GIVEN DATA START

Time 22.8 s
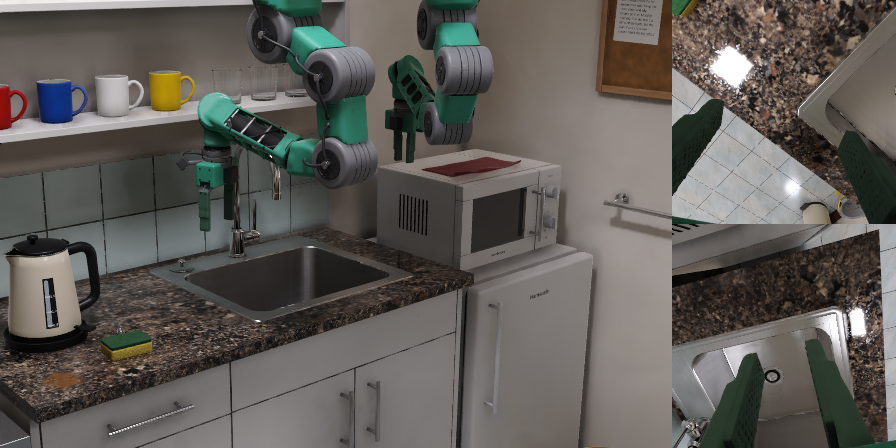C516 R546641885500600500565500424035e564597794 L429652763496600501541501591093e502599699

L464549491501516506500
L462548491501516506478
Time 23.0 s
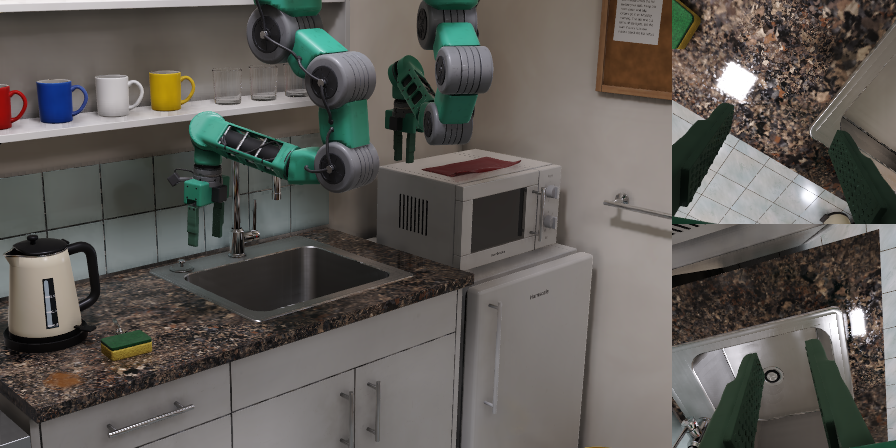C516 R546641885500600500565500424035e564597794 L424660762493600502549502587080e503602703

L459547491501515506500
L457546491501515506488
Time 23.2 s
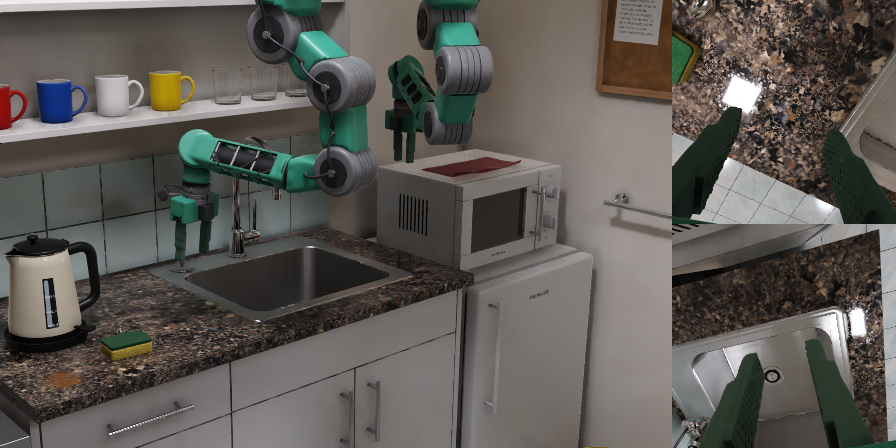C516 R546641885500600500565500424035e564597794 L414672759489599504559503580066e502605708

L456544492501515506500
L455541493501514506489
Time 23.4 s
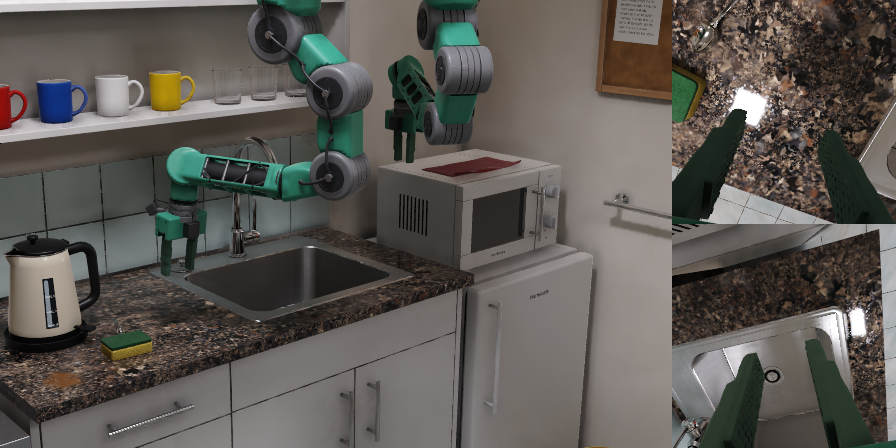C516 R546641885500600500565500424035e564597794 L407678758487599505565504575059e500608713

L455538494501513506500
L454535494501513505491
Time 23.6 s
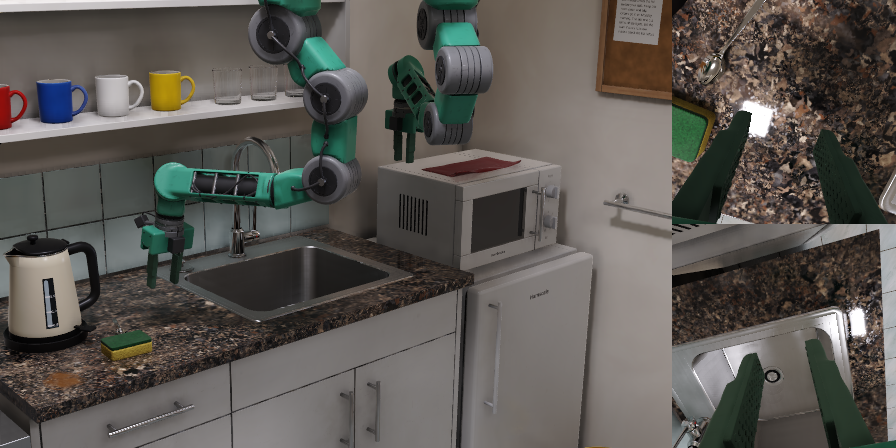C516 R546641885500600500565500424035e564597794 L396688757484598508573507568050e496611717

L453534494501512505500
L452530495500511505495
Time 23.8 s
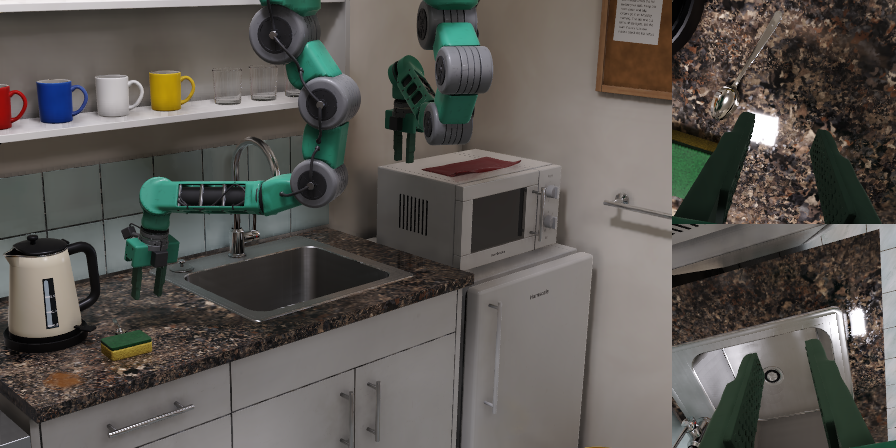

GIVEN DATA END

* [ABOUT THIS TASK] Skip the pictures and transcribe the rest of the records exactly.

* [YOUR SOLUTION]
Time 22.8 s
C516 R546641885500600500565500424035e564597794 L429652763496600501541501591093e502599699

L464549491501516506500
L462548491501516506478
Time 23.0 s
C516 R546641885500600500565500424035e564597794 L424660762493600502549502587080e503602703

L459547491501515506500
L457546491501515506488
Time 23.2 s
C516 R546641885500600500565500424035e564597794 L414672759489599504559503580066e502605708

L456544492501515506500
L455541493501514506489
Time 23.4 s
C516 R546641885500600500565500424035e564597794 L407678758487599505565504575059e500608713

L455538494501513506500
L454535494501513505491
Time 23.6 s
C516 R546641885500600500565500424035e564597794 L396688757484598508573507568050e496611717

L453534494501512505500
L452530495500511505495
Time 23.8 s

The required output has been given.